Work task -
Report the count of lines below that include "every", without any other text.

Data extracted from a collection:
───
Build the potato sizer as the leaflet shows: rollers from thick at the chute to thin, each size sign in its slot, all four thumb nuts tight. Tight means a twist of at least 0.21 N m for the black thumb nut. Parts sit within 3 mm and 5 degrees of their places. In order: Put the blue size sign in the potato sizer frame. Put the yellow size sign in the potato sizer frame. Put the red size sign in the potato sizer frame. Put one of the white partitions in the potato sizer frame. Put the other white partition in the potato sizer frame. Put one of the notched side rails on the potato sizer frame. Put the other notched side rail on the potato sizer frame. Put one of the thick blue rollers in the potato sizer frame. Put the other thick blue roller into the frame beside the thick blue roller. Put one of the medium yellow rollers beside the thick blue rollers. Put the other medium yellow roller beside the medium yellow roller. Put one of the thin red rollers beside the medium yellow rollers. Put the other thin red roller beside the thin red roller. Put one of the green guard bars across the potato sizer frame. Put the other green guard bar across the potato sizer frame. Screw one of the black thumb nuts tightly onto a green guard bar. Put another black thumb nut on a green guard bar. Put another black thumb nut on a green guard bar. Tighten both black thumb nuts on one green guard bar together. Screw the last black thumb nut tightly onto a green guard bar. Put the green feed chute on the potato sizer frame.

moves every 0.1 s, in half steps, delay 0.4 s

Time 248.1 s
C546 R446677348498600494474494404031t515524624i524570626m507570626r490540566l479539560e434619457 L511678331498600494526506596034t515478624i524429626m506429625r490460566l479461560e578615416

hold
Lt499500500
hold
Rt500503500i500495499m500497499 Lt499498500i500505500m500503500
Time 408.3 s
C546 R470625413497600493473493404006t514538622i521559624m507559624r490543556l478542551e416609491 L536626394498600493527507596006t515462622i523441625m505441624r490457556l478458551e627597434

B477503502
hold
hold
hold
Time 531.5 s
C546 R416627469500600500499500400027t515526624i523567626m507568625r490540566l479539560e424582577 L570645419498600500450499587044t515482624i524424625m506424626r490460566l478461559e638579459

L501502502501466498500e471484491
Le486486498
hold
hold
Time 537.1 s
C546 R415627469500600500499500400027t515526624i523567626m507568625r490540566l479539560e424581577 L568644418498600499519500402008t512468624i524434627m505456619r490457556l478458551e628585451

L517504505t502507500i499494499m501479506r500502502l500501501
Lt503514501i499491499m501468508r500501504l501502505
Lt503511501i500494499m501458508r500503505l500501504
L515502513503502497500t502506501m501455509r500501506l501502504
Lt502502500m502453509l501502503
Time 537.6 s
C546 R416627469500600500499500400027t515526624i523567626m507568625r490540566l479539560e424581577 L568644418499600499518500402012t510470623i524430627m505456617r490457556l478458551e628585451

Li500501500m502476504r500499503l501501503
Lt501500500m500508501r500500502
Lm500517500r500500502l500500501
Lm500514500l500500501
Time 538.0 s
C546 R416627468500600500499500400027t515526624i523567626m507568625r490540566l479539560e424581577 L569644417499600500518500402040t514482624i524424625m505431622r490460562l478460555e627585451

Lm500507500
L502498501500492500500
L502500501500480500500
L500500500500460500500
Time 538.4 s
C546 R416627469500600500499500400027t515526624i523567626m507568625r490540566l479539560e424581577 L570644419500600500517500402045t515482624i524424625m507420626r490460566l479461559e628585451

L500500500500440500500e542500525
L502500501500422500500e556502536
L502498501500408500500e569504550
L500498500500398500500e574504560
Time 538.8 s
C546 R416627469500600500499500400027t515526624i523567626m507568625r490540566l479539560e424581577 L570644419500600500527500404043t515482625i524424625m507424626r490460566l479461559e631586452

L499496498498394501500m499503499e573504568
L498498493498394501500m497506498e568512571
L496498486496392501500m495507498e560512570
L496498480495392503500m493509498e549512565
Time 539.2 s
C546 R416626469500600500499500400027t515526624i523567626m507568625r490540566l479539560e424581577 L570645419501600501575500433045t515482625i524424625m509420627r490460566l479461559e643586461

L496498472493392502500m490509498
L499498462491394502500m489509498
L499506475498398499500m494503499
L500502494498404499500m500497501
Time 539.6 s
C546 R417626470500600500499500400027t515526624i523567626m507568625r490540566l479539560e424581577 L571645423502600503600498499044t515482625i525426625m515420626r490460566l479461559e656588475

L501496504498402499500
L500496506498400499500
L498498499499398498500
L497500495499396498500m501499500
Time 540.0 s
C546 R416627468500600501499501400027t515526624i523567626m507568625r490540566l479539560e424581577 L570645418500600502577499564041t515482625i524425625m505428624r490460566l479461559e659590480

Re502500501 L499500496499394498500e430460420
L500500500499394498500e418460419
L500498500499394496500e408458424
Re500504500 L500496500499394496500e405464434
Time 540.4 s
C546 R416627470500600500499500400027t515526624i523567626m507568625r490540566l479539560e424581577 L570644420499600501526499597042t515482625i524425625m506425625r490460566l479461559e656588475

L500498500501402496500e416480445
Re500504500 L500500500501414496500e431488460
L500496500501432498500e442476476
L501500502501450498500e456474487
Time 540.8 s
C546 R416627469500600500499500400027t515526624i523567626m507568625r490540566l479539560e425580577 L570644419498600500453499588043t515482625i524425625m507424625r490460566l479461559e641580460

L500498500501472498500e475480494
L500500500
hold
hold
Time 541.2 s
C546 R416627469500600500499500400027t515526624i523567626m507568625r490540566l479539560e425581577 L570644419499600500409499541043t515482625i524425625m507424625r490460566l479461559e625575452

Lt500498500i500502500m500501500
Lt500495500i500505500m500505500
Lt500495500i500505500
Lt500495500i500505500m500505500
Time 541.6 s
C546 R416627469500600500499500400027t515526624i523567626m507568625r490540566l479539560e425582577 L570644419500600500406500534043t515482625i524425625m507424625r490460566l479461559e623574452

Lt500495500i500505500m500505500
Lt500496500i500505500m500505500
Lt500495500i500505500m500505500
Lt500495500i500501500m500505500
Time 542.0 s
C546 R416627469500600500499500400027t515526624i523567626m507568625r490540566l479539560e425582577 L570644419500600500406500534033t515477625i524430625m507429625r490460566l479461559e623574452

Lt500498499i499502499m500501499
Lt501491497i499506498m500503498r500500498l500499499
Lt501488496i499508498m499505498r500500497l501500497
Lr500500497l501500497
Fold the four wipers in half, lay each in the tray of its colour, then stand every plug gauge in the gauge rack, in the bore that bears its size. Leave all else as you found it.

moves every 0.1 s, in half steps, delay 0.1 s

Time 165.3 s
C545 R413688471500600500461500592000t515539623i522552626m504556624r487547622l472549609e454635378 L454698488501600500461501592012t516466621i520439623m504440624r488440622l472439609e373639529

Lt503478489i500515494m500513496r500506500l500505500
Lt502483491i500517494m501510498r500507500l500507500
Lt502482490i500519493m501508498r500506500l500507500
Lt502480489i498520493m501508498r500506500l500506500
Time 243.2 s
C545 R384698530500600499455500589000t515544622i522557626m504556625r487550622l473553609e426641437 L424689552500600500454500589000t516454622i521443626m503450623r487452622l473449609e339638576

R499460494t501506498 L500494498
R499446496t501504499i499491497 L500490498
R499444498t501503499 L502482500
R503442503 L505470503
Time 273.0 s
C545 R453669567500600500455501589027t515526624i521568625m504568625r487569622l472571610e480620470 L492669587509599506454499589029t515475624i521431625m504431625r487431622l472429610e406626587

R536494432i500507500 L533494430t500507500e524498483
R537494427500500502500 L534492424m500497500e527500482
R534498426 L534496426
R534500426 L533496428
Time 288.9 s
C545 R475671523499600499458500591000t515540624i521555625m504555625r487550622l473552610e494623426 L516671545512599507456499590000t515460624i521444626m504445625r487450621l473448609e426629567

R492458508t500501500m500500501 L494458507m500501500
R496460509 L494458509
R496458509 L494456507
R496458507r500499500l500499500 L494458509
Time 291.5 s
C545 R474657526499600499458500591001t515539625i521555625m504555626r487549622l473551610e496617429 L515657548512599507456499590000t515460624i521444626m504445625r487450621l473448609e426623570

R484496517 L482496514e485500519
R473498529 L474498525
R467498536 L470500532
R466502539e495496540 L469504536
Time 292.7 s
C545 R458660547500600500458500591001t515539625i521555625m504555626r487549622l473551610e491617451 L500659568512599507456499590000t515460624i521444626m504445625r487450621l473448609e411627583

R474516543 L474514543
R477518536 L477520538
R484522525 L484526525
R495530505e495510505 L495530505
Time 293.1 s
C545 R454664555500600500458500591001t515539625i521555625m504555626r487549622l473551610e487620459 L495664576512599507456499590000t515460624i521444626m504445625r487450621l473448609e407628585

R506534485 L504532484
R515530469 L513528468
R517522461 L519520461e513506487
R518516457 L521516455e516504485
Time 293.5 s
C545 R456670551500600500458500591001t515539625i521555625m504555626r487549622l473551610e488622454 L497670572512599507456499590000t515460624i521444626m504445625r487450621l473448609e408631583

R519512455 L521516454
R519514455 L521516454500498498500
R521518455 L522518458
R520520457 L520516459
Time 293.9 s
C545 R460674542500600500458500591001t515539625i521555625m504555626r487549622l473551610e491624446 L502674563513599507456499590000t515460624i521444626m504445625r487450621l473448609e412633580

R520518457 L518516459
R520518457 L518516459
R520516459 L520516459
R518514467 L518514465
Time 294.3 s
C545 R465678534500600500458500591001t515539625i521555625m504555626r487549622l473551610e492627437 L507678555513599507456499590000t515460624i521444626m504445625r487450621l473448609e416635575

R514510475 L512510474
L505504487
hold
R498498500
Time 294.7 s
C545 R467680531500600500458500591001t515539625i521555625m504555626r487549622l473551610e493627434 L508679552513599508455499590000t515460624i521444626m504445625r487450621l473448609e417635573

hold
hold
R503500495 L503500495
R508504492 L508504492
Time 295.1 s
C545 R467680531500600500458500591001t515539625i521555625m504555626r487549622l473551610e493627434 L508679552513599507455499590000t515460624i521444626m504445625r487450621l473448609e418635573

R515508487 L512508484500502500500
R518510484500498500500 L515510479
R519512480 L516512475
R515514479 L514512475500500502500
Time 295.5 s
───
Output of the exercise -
3